Following the welcome, Saanika Amembal (Officer for Development Education) and Manuel Koch (Officer for Public Relations and Fundraising) introduced the role of DAHW in development cooperation. The discussion addressed the association’s understanding of development, its positioning within the European and international multi-level system, and current challenges in project work.
A particular focus was placed on activities in partner countries and cooperation with local partner organizations. Grace Mwasuka, a social worker at the DAHW country office in Tanzania, reported via Zoom on her work on the ground. The discussion also covered the effects of international funding cuts – especially the near-complete suspension of U.S. development cooperation – as well as emerging actor constellations and new approaches in development cooperation.
After the break, attention shifted to development cooperation as a professional field.

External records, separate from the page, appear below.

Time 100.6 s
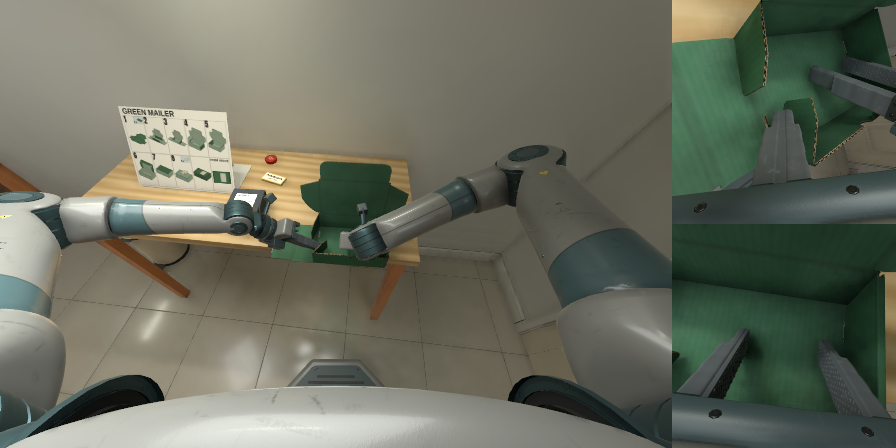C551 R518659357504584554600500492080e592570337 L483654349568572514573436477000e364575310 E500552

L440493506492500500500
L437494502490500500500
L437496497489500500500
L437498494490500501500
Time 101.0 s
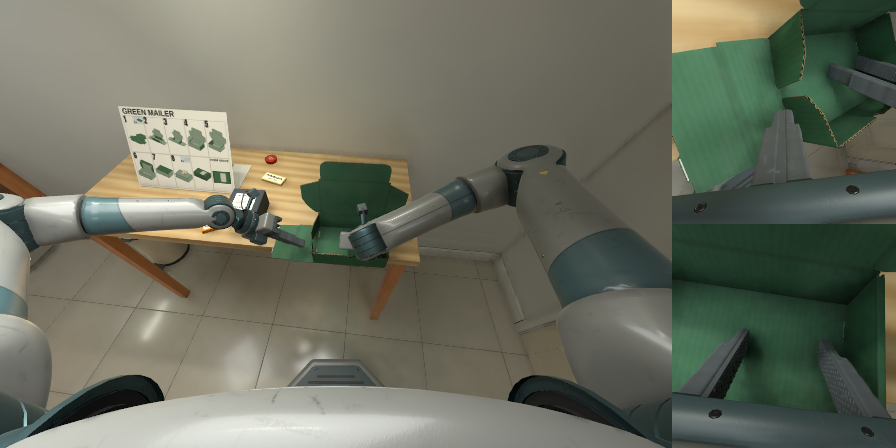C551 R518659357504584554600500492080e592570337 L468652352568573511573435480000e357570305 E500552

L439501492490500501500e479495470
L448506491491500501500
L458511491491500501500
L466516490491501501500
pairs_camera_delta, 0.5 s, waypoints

Felicitas Schwermann (physician and Officer for Global Health and Research), Juliane Meißner (Officer for MEAL – Monitoring, Evaluation, Accountability and Learning), and again Manuel Koch presented different career paths within DAHW. In an open Q&A session, students were able to ask concrete questions about career entry, everyday professional practice, and required qualifications.
At the same time, key challenges and contradictions in development cooperation were openly addressed and critically discussed, including issues such as power asymmetries, dependency on donor funding, impact measurement, localization, sustainability, and the tension between professional project logics and local needs.
In the final session, participants worked in groups on concrete case studies from DAHW’s project practice. Under the guidance of Saanika Amembal, they analyzed the projects using concepts and theories developed earlier in the semester and reflected on central challenges of development cooperation, particularly in the areas of evaluation, partnership, and sustainability.
The block session not only provided valuable insights into the practical work of a development NGO, but also enabled an intensive exchange with experienced practitioners. It highlighted that development cooperation is shaped not only by success stories, but equally by conflicting objectives, structural and financial constraints, and complex negotiation processes. The open reflection on these tensions helped link theoretical approaches discussed in the seminar with real-world experience and portrayed European development cooperation as a dynamic field marked by political and normative contestation.